Among the workshops will be one focusing on the programming language, Clojure, which is “pretty hip these days,” Mr. Beary said. Another workshop will teach people how to become better leaders and promote the values of equality and inclusion in their organizations.

The keynotes will include Johanna Blakley, Jeff Casimir and Ravi Patel.

Ms. Blakley will discuss how new media and social media impacts our culture and society. Mr. Casimir will discuss his experiences providing tech education in Denver in a fashion similar to the UI’s local Dev Boot Camps. Mr. Patel, president of Hawkeye Hotels, will address his observations of local startups.

Although the Innovation Conference is separate from the main Mission Creek Festival events, organizers hope attendees of both will experience the overall scene.

“When you typically go to a tech or entrepreneur conference, it doesn’t happen when all these other cool things are happening around it,” Mr. Perry said. “It was a way to reach those people, whether they were locals or regionals or from around the state – to be able to hear some great talks from folks and be able to engage with colleagues.”

Literary leg

Throughout the week, Mission Creek will also host more than 30 literary events and highlight artists at the cutting edge of contemporary publishing. The events will include readings by emerging and award-winning authors, outreach events to schools and community organizations, and lectures and discussions.

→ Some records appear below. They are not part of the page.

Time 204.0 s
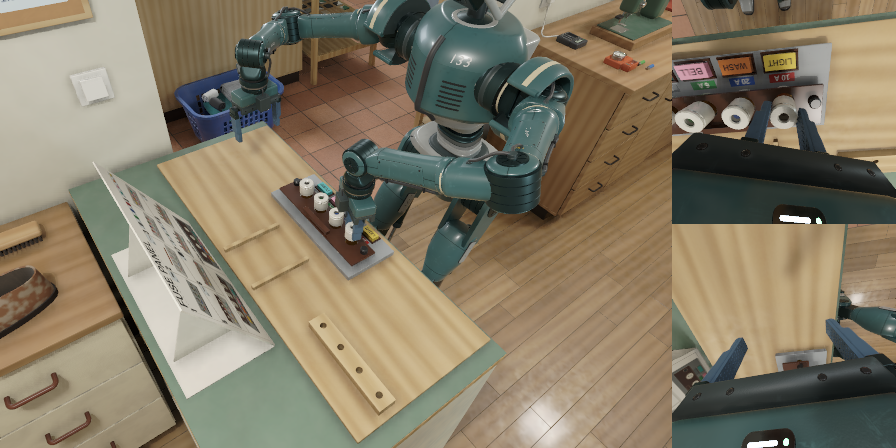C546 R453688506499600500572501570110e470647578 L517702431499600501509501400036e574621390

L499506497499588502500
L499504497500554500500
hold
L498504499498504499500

Mission Creek’s fifth-annual Lit Crawl on April 3 will feature nine readings and more than 50 authors in three hours. The festival will also host its sixth-annual, all-day Literary Magazine and Small Press Book Fair, hosted by The Mill on April 4, with free beer samples from New Belgium Brewery.

Among the other exciting developments, the festival’s literary organizers have joined forces with the festival’s foodie-track planners to offer a food-writing course.

In addition to participating in literary reading events, Mission Creek’s Writer in Residence Kiese Laymon will work with the Iowa Youth Writing Program at Tate School, and connect with the Dream Center and the University of Iowa’s undergraduate writing community. She will headline the festival’s capstone reading at the Mill on April 4.

 

Andre Perry’s picks

As executive director of the Englert Theatre in Iowa City, Andre Perry is no stranger to great artists and performers. He encourages people to see a variety of events at Mission Creek, but made the following three recommendations:

Jad Abumrad, 8 p.m. April 4, Englert Theatre: The host of NPR’s Radiolab will mix lecture, video and audio to create a totally unique presentation. His program, “Embracing the Gut Churn,” is about “how anyone can take an idea from fear of beginning stages and actually realize and make it something,” Mr. Perry said.

Cameron Espidido, April 1, Englert Theatre: This rising comic originally from Chicago and now based in Los Angeles “talks deeply about feminist issues, gender and sexuality issues, centering them in a really funny, and also illuminating, way,” Mr. Perry said. “She is really young in her career. We try to get these folks who are not super huge yet but about to go to that next level.”

Glenn Kotche and Jeffrey Zeigler with A Winged Victory for the Sullen, March 31, Englert Theater: Wilco drummer Glenn Kotche and cellist Jeffrey Zeigler, formerly of Kronos Quartet, will collaborate, merging rock, classical and electronic elements. Also performing that night are A Winged Victory for the Sullen, a duo that “combines classical elements of a string quartet, piano and brings in a newer electronic sound,” Mr. Perry said. “It is a really good mix of old classical and newer, weirder things that are happening in music.”